Era um farol simples, pequeno, que mais se parecia com um míssil preso ao chão. Enferrujado e sem cor, fazia acontecer à noite um belo espetáculo, ou devia, pois naquele instante o que se podia degustar era uma linda manhã.
Aquele farol, pelo menos pra mim, marcava uma grande fase da vida impossível de se resumir. Mas em pequenas palavras o que posso oferecer é uma relação de dependência. Meu espírito dependia daquele momento, meu coração dela dependia. Éramos jovens e sete, mas a maior parte do tempo tive a ilusão de estarmos a sós em meio aquele mar de expectativas.
Seus cabelos não cansavam de bailar, deixando as ondas, que pela rotina cismavam em bater nas rochas, enciumadas. O vento era agradável, numa velocidade suficiente para que a dança pudesse ser suave, assim como seu rosto que se escondia atrás dos óculos por um motivo aparente. Vestida com sua saída de banho que mais parecia massagear sua pele dando um leve contorno em suas curvas tão libidinosas, fotografei-a em meus sonhos e em minha mente para que toda via pudesse vê-la sempre que a lembrasse.
E hoje eu me lembro.
Lembro dela sentada na pedra, ao lado do farol, de frente pro mar.
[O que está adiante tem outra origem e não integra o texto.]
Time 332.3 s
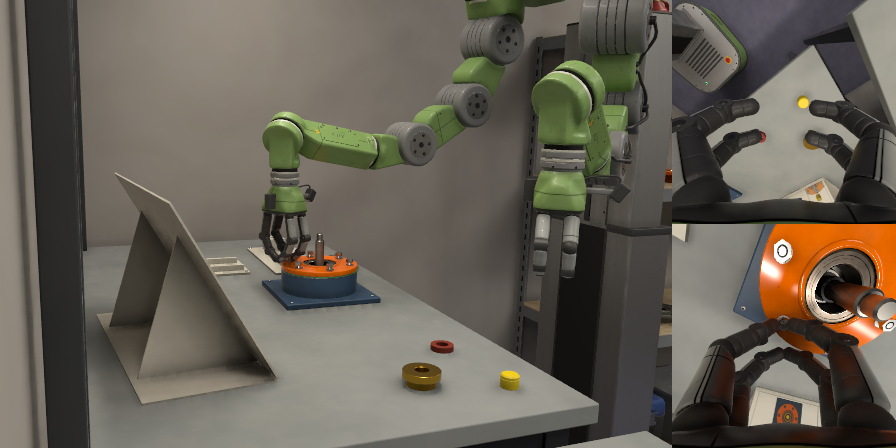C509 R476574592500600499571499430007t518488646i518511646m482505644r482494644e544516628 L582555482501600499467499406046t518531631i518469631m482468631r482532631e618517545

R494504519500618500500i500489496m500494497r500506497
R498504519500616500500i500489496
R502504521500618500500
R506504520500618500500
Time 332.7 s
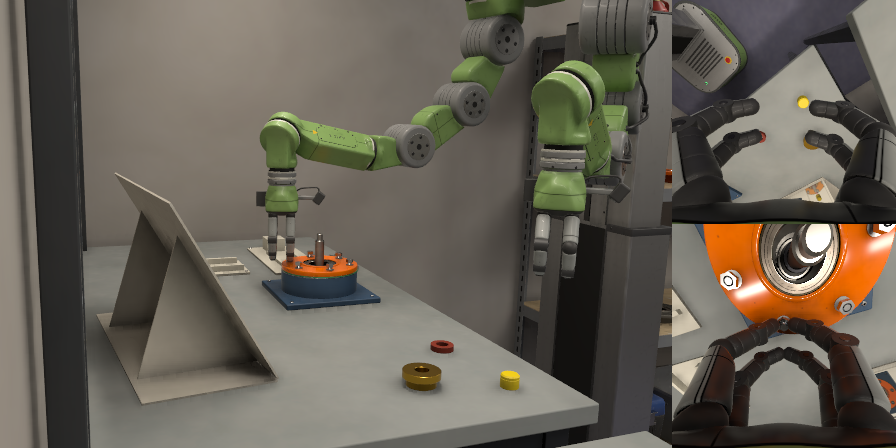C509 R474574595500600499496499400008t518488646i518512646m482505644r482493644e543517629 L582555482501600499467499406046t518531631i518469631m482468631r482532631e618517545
Lembro da ponte de madeira com algumas ripas quebradas, das fotos tiradas por João, alguém especial que, se não fosse por ele, jamais estaria vivenciando aquele instante divino. Lembro do horizonte, do sol a procura de espaço, da chuva em plena tarde, da ilha repleta de casinhas de madeiras e outras de alvenarias, do porto, das brincadeiras em alto mar, das águas vivas, do local abandonado, da trilha, do medo de segui-la, do gosto de água salgada. Ah… Como eu lembro. Desejando que tudo pudesse voltar a acontecer todos os dias, ou que aquele dia jamais pudesse ter fim.
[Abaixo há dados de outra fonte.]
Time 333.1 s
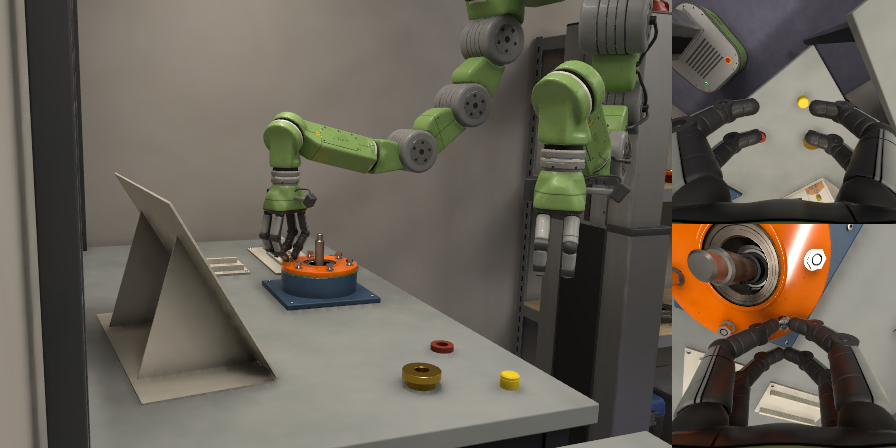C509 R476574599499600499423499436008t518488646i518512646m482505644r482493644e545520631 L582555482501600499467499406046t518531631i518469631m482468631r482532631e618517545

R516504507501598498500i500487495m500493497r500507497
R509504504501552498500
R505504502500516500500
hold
Sei que não é o fim, porque dela necessito. O que vem dela é o que me inspira a ser feliz. Mas o dia na ilha ficará marcado para sempre em minha memória. Será o início, independente de como ou do quê.
Pode-se apreciar minha exatidão ao ponto de julgar-me um bobo, petulante satisfação, pois não ligo. A começar por mim, pela minha própria manifestação em dizer que sou assim, errante, simples, um cara que vive sempre por detrás das sombras esperando a felicidade trazer um pouco de luz em vida. Sei o quanto minhas idéias são surtadas, contraditórias a de grandes vencedores, mas em mim não há de ser diferente, esse é o meu jeito, sou platéia, sou o mostro de mil cabeças sempre aguardando o grande final.
Mas aquele farol. Eu me lembro. Foi o dia em que eu deixei meus problemas em algum canto do armário, peguei minha mochila que, de tanto entusiasmo, cabia-se somente duas peças de roupa. Havia algo em mim que se via de longe, do horizonte talvez… e sendo na ponte ou na pedra, no saveiro ou no oceano, não importava o quanto era vislumbraste a visão que podia se ter daquela ilha tão mágica, nem se era possível ver as cachoeiras, o pôr do sol, o casal de namorados a beira de uma praia deserta… nada disso importava ou não se valia a pena, porque em meio a aquelas belezas naturais, lá estava ela, expondo sem sentir toda a sua perfeição. Eu não havia mais o que olhar. Eu não havia mais o que fazer se não sentir a brisa e o cheiro que dissipavam de seus cabelos.
E daquele dia sobram-se apenas meio litro de esperança, algumas fotos e o cheiro de terra.
Nada mais.
Com alguns pensamentos em mente, dos quais, três deles foram ao lado do farol. São eles:
O tempo passa.
A vida acontece.
A distância separa.
Hoje meu coração está rompido. É nessas horas que pedimos para não termos memória. Aquele farol… eu me lembro. As pessoas não fazem o que deveriam fazer.